November 11, 2020

-188 + 192*x

It was 1991 at Lands' End. We were greatly ramping-up our testing work. And when we wanted to execute a test, we needed to understand how the results might "vary".

Back then, a test was sampled from the population who would receive a catalog. Maybe that audience was 4,000,000 customers. If the catalog was a productive catalog, it might generate $10.00 per catalog mailed. If the catalog wasn't productive, circulation would be reduced and the catalog might generate $4.00 per catalog mailed.
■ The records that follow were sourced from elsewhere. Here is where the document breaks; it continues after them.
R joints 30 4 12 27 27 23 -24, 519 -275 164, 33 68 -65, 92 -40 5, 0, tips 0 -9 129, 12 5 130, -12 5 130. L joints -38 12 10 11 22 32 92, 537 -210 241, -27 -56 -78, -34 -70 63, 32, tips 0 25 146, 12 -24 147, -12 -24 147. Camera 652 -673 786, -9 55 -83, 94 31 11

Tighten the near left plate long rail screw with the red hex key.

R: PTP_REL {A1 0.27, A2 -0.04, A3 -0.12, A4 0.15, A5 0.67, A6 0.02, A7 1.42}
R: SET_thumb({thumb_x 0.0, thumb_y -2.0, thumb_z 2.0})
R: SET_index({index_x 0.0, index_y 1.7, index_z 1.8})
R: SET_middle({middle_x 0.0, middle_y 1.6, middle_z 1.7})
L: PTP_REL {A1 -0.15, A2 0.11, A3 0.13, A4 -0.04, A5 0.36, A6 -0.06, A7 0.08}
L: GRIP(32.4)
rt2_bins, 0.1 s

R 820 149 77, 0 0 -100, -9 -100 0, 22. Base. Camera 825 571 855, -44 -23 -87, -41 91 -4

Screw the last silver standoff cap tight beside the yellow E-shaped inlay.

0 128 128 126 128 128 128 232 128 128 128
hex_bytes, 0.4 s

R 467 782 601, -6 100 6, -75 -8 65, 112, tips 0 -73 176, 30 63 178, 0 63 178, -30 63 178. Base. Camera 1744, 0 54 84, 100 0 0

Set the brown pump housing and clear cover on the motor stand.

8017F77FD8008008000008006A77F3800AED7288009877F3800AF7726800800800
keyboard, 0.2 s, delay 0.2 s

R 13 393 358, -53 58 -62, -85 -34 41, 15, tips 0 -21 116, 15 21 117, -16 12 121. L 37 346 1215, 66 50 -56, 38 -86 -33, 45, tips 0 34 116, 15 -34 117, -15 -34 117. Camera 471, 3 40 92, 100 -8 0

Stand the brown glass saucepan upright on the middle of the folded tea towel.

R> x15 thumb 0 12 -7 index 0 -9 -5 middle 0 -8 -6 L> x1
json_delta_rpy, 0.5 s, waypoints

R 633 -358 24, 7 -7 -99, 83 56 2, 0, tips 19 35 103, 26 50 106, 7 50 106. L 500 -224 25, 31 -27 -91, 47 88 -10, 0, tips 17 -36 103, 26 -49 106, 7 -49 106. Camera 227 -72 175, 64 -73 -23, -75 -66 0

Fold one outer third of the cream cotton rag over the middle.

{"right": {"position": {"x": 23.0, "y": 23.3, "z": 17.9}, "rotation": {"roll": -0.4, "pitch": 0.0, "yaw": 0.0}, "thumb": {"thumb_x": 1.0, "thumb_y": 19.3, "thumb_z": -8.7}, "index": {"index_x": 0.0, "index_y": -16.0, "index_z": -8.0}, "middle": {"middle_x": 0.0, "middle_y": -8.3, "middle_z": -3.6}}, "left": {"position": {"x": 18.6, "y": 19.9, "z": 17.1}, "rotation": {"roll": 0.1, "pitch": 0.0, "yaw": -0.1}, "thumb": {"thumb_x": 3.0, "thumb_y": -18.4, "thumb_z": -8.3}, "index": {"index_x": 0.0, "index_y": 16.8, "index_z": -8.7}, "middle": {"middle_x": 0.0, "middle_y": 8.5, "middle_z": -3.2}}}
If you want to measure a 10% difference in sales for two groups performing around $4.00 per book, you need fewer customers than if you are trying to measure at 10% difference in sales for two groups performing around $10.00 per book. This is an issue called "heteroscedasticity".

So I built an equation that measured variability around different dollar-per-book estimates. The equation was a simple one:

  • -188 + 192*(Expected Dollar per Book).
If we expected one group to generate $4.00 per book and the control group to generate $3.60 per book, we'd calculate the variability at point estimate:
  • $4.00 = -188 + $192*4.00 = 580.
  • $3.60 = -188 + $192*3.60 = 503.
Then we'd enter the data into our statistical equation.
  • (4.00 - 3.60) / SQRT(580/25000 + 503/25000).
  • T = 1.92.
As long as T > 2.00, we would execute the test with the sample size promoted by the equation.

In this case, the sample size was too small, so we had to increase it.

  • (4.00 - 3.60) / SQRT(580/30000 + 503/30000).
  • T = 2.11.
You probably already have a calculator that you enjoy using. If not, contact me and we'll get something set up for you for your data at minimal cost (kevinh@minethatdata.com).

No comments:

Post a Comment

Note: Only a member of this blog may post a comment.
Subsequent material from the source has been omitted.